In the article, the creators of the scientific robot noted that while the discoveries were “modest,” they were also not “trivial.”

Later, a second scientific robot, called “Eve”, was created to study drug candidates against malaria and other tropical diseases.

According to King, robotic scientists already have several advantages over the average human scientist.

“It costs less money to do science, they work 24/7,” he explained, adding that they are also more diligent in recording every detail of the process.

At the same time, King admitted that AI is far from approaching a Nobel-worthy scientist.

To do this, they would need to be “much smarter” and able to “understand the bigger picture.”

Not even close

Inga Strumke, an associate professor at the Norwegian University of Science and Technology, said the scientific profession is safe for now.

“Scientific tradition is far from being replaced by machines in the near future,” he told AFP.

However, Strumke added that “it doesn’t mean it’s impossible,” adding that it’s “definitely” clear that AI is and will have an impact on the way science is done.

An example of how it is already in use is AlfaFold — an AI model developed by Google DeepMind – which is used to predict the three-dimensional structure of proteins based on their amino acid.

“We knew there was some relationship between amino acids and the final three-dimensional shape of proteins… and then we could use machine learning to find it,” Strumke said.
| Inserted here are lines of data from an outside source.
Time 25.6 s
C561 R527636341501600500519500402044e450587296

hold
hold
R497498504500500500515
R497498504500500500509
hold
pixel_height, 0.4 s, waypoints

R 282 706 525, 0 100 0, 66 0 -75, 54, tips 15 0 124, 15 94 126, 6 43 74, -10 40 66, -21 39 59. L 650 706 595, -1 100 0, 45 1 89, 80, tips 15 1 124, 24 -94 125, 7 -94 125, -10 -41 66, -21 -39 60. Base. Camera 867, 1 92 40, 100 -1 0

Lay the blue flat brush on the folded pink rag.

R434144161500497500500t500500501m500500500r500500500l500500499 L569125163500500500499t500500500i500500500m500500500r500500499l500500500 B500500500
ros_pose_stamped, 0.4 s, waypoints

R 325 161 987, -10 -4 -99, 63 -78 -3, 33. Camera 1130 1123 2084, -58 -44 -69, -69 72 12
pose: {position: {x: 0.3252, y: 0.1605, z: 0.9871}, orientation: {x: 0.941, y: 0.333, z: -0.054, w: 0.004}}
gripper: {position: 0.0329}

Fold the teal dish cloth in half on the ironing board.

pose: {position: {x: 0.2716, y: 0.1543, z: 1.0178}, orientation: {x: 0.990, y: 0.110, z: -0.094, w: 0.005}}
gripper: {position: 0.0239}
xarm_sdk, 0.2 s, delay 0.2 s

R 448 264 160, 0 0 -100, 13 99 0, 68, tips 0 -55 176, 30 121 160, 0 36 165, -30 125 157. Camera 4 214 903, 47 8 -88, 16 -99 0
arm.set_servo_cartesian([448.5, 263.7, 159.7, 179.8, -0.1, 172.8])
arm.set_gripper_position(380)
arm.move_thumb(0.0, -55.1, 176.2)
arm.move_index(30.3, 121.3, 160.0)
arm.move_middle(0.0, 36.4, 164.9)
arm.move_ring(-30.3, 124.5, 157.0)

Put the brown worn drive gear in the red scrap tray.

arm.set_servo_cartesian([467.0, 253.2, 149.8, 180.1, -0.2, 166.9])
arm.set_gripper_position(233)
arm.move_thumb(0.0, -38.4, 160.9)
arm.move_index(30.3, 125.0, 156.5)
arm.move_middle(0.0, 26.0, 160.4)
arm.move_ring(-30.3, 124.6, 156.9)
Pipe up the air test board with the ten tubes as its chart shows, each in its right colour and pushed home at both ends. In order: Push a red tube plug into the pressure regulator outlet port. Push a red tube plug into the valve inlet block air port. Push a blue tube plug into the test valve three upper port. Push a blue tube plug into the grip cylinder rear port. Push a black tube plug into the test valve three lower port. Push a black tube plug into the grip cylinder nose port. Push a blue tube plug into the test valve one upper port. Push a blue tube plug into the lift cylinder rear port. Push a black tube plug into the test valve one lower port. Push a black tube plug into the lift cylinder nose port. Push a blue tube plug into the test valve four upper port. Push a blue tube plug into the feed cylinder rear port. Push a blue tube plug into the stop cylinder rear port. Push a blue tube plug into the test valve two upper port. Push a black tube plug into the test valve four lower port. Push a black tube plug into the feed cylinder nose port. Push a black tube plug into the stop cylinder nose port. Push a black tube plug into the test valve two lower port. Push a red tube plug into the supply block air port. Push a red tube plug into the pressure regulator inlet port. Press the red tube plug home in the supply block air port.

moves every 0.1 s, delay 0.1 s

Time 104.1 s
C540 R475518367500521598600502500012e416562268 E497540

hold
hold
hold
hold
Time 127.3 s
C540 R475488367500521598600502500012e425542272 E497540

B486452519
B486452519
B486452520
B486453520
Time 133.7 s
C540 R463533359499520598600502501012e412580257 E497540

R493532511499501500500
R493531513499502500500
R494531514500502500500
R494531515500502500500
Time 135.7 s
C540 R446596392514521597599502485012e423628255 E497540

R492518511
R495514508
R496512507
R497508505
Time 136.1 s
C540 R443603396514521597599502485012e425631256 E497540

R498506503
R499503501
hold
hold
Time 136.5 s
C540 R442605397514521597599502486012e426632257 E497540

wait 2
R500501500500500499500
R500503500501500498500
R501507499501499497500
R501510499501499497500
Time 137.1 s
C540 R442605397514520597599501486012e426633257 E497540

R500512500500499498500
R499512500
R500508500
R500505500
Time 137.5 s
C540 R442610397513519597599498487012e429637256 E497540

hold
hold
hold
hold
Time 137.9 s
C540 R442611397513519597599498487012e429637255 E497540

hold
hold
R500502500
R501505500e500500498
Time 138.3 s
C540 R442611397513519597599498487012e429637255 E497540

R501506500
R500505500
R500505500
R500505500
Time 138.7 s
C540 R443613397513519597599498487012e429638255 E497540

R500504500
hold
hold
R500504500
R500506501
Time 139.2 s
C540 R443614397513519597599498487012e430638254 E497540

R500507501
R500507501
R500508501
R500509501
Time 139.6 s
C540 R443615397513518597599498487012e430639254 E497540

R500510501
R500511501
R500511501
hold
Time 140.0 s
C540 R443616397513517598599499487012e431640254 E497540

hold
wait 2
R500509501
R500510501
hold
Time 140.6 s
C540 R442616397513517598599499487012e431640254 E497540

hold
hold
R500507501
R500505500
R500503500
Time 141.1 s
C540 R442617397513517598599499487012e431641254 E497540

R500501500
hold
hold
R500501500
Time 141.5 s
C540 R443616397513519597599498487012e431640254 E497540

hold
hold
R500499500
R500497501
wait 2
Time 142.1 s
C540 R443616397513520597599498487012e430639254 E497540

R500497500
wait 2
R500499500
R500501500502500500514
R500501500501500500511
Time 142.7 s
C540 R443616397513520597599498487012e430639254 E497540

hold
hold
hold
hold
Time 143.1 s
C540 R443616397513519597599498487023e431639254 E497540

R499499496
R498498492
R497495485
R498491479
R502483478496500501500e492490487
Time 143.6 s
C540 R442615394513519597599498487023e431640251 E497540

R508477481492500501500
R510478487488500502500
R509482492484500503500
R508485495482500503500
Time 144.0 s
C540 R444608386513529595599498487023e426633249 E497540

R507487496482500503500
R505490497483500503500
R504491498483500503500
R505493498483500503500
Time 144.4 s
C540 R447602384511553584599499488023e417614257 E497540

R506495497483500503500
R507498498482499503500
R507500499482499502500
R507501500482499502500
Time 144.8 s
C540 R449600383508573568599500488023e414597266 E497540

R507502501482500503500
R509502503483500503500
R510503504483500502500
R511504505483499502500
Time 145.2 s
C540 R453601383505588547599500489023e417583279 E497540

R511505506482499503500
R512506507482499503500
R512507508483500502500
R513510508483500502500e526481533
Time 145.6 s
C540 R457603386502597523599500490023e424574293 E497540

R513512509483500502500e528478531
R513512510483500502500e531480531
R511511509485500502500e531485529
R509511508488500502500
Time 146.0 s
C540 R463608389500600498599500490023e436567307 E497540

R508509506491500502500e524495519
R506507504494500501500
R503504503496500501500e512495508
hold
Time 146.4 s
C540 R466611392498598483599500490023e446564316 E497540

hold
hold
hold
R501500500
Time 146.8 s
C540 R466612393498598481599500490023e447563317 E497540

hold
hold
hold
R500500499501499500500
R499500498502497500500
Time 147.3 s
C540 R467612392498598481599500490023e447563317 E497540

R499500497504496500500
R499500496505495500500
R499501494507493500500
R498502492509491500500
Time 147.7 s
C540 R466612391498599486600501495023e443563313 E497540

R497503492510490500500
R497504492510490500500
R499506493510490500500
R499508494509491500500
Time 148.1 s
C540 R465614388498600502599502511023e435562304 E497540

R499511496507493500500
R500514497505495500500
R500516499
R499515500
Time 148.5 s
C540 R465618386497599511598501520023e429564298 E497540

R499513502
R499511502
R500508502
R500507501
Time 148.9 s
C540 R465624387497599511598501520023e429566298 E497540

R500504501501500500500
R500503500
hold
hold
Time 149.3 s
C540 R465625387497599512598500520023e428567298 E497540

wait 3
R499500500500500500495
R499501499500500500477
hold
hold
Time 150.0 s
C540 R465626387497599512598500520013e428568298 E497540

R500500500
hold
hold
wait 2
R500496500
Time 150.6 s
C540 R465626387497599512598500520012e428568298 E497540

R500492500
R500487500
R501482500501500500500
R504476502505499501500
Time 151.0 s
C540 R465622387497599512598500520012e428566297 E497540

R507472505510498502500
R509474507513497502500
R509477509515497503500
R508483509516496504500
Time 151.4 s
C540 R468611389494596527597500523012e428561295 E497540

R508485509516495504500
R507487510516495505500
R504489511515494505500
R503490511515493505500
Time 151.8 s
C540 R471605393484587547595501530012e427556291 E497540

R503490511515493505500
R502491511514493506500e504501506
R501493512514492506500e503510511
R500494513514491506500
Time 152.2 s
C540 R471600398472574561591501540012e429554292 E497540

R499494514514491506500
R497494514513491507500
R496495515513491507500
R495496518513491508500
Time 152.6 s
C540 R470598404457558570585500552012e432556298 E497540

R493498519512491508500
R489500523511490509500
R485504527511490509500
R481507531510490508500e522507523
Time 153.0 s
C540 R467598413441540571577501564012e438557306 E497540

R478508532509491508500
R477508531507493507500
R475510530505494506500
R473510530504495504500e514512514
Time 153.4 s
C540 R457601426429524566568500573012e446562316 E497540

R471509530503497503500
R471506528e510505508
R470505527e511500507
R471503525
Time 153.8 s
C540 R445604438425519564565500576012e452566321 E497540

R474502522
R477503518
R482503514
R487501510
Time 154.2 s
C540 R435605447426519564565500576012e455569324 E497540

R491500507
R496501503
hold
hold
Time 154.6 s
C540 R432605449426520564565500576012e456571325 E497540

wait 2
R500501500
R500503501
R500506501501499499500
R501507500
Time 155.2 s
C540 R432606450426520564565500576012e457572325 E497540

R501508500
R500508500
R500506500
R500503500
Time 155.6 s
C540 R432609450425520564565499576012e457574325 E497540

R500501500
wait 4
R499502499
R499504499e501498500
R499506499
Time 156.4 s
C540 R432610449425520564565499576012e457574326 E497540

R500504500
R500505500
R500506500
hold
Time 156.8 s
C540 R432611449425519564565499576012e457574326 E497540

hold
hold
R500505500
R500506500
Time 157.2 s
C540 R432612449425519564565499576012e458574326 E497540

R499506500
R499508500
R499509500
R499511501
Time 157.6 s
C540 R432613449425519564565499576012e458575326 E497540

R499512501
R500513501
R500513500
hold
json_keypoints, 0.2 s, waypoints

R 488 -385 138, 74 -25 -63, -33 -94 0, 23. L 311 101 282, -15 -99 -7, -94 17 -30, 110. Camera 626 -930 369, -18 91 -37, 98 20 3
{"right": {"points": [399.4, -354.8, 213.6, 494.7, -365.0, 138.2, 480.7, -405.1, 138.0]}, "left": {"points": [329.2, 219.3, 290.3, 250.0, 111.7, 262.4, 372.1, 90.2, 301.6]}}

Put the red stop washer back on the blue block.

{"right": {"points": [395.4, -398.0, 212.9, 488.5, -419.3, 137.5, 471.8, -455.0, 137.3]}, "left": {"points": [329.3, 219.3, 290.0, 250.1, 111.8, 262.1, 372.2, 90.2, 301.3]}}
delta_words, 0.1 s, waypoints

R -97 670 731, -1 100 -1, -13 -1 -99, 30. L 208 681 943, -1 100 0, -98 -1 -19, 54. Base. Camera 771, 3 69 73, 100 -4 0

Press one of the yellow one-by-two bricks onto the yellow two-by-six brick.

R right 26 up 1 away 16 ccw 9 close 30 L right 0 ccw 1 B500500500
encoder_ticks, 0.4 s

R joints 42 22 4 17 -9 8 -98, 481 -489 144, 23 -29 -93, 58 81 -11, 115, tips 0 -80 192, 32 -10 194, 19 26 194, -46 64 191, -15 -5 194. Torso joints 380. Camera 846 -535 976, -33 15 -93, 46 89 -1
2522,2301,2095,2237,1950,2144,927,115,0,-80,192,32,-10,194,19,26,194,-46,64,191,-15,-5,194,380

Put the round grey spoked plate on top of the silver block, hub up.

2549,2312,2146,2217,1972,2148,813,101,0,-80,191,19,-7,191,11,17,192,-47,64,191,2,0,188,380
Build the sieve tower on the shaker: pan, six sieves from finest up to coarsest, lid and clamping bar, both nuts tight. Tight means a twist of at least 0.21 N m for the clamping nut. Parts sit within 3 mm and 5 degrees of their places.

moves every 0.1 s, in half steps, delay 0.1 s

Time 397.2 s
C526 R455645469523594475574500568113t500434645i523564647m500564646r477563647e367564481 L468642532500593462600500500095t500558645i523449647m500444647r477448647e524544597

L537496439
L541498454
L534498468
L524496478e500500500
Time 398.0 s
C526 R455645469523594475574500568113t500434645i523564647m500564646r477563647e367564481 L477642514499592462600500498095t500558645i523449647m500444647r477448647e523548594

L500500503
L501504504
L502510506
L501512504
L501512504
He explained that the complexity of such calculations was too overwhelming for humans.

“We have some kind of machine that did something that no human could do,” he said.

At the same time, for Strumke, the AlphaFold case also demonstrates one of the weaknesses of current AI models, such as so-called neural networks.

They are very good at processing massive amounts of information and coming up with an answer, but not very good at explaining why that answer is correct.

Thus, although the more than 200 million protein structures predicted by AlphaFold are “extremely useful,” “they don’t teach us anything about microbiology,” Strumke said.

Helped by AI

For her, science seeks to understand the universe and is not simply about “making the right assumption.”

Still, the groundbreaking work done by AlphaFold has led experts to put their minds behind it as favorites for a Nobel Prize.

Google DeepMind Director John Jumper and CEO and Co-Founder Demis Hassabis have already been honored with the prestigious Lasker Prize in 2023.

The analysis group Clarivate, which monitors potential Nobel prize winners in science, places both among the first candidates for the 2024 Chemistry Prize, announced on October 9.

David Pendlebury, head of the research group, admits that while a 2021 paper by Jumper and Hassabis has been cited thousands of times, it would be inappropriate for the Nobel jury to award a paper so quickly after its publication, as most discoveries that are made. honored dates back decades.

At the same time, he is confident that it won’t be long before AI-assisted research wins the most coveted scientific prize.

“I’m sure that in the next decade there will be Nobel Prize winners who will be helped in some way by computing, and computing today is increasingly AI,” Pendlebury told AFP.